Objectives: Smart phone addiction is rampant worldwide, especially among young adults; hence, its quantification using a reliable and valid instrument is essential. The problematic use of mobile phones (PUMP) scale, designed with 20 items, is a validated tool to assess smart phone addiction based on DSM-5 criteria. This study aims to test the reliability and construct validity of the Arabic version of the PUMP scale among a sample of university students in Saudi Arabia. Methods: This study was conducted among 2367 students of King Saud University, Riyadh, Saudi Arabia. An Arabic version of the PUMP scale was developed; then, its reliability and validity were assessed. The internal consistency of the PUMP scale was assessed using Cronbach's alpha, and its construct validity was assessed by factor analysis. Results: The internal consistency values of the 20 items ranged between 0.904 and 0.912, which are highly statistically significant. The average value of the internal consistency is 0.911 (95% CI: 0.905 to 0.916). The factor analysis provides the 3 factors that can be labelled as Factor1: “use of cell phone longer than intended and activities reduced“, Factor2: “dependence and craving” and Factor3: “use despite failure of obligations, social and physical problems“. Conclusions: The study concludes that the PUMP scale used to quantify smart phone addiction was proven to be reliable and valid in the Arabic language in Saudi population. Future studies are recommended in other parts of Arabic speaking societies to confirm the reliability and construct validity of the Arabic PUMP scale.

Keywords: Addiction, Problematic use of mobile phones scale, smartphones, techno-disorders, PUMP scale


How to cite this article:
Alshahwan H, Alosaimi FD, Alyahya H, Mahyijari NA, Shaik SA. Arabic validation of problematic use of mobile phone scale among university students in Saudi Arabia. J Nat Sci Med 2020;3:101-6

How to cite this URL:
Alshahwan H, Alosaimi FD, Alyahya H, Mahyijari NA, Shaik SA. Arabic validation of problematic use of mobile phone scale among university students in Saudi Arabia. J Nat Sci Med [serial online] 2020 [cited 2020 Jun 5];3:101-6. Available from: http://www.jnsmonline.org/text.asp?2020/3/2/101/278240




  Introduction Top


Smartphones are popular technological devices, capable of processing more information than other mobile devices that are used merely for communication, including specific applications such as the 4G internet, multimedia, and navigation.[1] At the time of this study, there were approximately 1.5 billion smartphone users in the global population, with a forecast for that number to exceed 5 billion by 2019. In Saudi Arabia, the commercial success of smartphones such as iPhones and Android devices is due to their functionality and potential capabilities. Moreover, smartphones are gaining importance in health care and attracting the attention of researchers and developers of health care-related applications.[2] Smartphones are also defined as specialized mobile phones consisting of additional computing capabilities and are positioning to be the principal platforms for the next generation of improvements in clinical practice.[3],[4] The initial difference between basic mobile telephones and smartphones is that smartphones offer easy access to the Internet and various applications can be downloaded onto smartphones.[5] In professional health care, the role of smartphones is becoming robust and effective by providing access to tailored information to aid in decision-making in nearly all medical specialties.[6]
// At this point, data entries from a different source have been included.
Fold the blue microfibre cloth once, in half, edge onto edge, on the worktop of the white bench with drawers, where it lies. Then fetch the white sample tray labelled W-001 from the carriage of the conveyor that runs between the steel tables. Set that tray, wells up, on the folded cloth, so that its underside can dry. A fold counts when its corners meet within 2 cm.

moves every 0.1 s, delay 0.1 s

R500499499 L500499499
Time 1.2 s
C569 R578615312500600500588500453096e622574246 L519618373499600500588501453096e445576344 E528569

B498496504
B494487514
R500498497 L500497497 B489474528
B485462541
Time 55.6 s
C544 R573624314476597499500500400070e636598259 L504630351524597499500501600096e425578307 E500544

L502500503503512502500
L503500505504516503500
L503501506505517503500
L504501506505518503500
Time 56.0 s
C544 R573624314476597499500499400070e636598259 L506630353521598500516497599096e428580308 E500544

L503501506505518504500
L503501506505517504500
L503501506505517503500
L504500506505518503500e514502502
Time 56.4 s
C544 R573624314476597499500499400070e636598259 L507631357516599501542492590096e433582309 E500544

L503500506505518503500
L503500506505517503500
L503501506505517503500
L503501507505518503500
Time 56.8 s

Griffiths et al. distinguished between addiction to the Internet and specific online activity.[7] Walsh describes the positive use of mobile devices, allowing interaction between a learner and a tutor to support quick, easy, and continuous communication.[8] Earlier studies from Saudi medical students confirm the association between physical and cognitive activities using mobile phones.[9],[10],[11],[12] Another study by Jamal et al. showed a negative association in female medical students.[13] Global smartphone usage has developed into uncontrolled addictive actions. Problematic use of mobile phones (PUMP) is a phenomenon related to maladaptive mobile phone usage, which could present a pattern of dependency with negative consequences. Smartphone usage is excessive during daily activities while ignoring the consequences of such usage. This results in users being unable to maintain concentration on tasks or interpersonal relationships due to their need to constantly check smartphone notifications. Researchers and clinicians have researched the addictive symptomatology of PUMP.[14] Yen et al. established that obtaining at least four of the seven symptoms facilitated the detection of PUMP (e.g., withdrawal, tolerance, and use for a longer period than intended).[15] Nevertheless, Billieux et al. highlighted that although withdrawal seems to be one of the main symptoms reported in epidemiological studies,[16] research was based on community samples rather than clinical samples.[17] The addiction to smartphone usage among students is rampant; hence, its quantification is essential. To measure the addictive phenomenon, the PUMP scale was validated and used in studies in other regions. Therefore, an Arabic version of the PUMP scale could be an ideal option to be used in Saudi Arabia. This study aims to test the reliability and construct validity of the Arabic version of the PUMP scale among the students of King Saud University.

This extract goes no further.